From Nablus we traveled to Jenin. One of the Israeli bulldozer drivers who went by the handle Kurdi Bear and who claimed responsibility for destroying much of Jenin Refugee Camp gave an interview to Yediot Aharonot where he talked about his actions in the camp. A fan of the racist Israeli soccer club Beitar Jerusalem, he bragged about how he had created a stadium in the center of the camp. Walking into the camp the destruction was shocking. An area the size of several city blocks had been destroyed.
As we entered the area we witnessed people pulling the flattened ruins of a wheelchair out from under rubble. The person who had owned the wheelchair was still under the rubble. The stench of death was in the air.
I wish that I could say that this was the last time I witnessed destruction on this scale, but the truth is that Defensive Shield and the destruction in Ramallah, Nablus, Jenin, and other cities were just warmups for later military attacks. I was in Beirut two weeks after the end of the 2006 Israeli attack on Lebanon and the destruction there made Jenin look like nothing.
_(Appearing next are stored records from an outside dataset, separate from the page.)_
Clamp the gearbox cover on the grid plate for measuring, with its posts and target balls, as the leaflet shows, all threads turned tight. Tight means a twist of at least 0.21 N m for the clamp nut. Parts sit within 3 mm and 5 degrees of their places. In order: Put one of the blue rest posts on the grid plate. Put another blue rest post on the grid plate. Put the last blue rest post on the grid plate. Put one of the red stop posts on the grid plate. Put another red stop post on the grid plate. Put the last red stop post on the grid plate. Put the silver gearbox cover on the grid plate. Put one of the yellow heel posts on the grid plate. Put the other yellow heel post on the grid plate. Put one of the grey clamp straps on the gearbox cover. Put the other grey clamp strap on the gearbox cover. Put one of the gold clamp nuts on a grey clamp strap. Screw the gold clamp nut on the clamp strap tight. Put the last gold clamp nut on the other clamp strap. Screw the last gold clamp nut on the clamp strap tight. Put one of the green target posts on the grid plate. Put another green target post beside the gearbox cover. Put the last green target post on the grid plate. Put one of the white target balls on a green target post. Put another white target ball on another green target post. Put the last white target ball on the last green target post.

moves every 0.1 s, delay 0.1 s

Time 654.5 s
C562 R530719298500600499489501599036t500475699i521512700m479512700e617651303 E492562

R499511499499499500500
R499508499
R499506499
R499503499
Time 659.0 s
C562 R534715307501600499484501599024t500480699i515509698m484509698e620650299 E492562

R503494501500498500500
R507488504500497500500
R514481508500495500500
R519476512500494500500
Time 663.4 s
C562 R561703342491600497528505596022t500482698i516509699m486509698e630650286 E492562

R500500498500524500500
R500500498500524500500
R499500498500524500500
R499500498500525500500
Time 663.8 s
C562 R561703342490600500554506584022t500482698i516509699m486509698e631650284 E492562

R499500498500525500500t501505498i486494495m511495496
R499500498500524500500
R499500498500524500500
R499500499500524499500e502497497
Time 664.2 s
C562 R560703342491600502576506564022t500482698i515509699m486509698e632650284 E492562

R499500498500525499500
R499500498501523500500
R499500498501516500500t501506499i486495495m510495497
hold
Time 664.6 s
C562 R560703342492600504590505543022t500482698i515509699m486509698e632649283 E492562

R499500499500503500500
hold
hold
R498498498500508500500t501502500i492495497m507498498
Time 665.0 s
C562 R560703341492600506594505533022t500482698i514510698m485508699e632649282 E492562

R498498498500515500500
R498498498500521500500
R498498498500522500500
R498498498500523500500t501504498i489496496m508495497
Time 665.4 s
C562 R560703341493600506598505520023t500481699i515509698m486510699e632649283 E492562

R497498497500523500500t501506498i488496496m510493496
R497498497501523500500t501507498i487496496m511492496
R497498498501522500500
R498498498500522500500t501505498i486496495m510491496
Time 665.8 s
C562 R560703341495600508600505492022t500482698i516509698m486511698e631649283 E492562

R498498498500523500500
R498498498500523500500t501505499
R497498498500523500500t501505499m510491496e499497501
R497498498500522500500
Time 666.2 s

And the destruction of the Dahiya neighborhood in Beirut led to the formulation of the Dahiya doctrine by the Israeli military. That is a strategy of asymmetric warfare that justifies the destruction of civilian infrastructure, homes, and neighborhoods. That doctrine was put into practice in Operation Cast Lead in 2009. When I entered Gaza after that attack the destruction was again unbelievable. And when I entered Gaza after Operation Protective Edge in 2014 I stood witness to even more destruction, suffering, and death.
In addition to this year marking 15 years since Defensive shield, this month marks the 50th anniversary of the 1967 war and thus 50 years of occupation. There is no sign that the occupation will end, which means that another large attack is somewhere on the horizon. When that attack occurs, many will act surprised or will say that while violence is unfortunate, it is somehow inevitable. But those will be lies.
Violence isn’t inevitable. It can be ended. But ending violence requires ending injustice, ending occupation, ending dispossession, ending the privilege of Jewish Israelis that keeps Palestinians in a second-class status. Ending violence requires ending Israeli apartheid.
For those of you who wonder why I focus so much attention on Palestine, know that these stories are only the tip of the ice burg. When I went to Israel and Palestine as a student in 1996, when I moved to Ramallah in early 2000, I did not think that decades later I would still be involved in this way. But apartheid doesn’t allow you to look away. You can’t say you didn’t know, and if you know, how can you not act?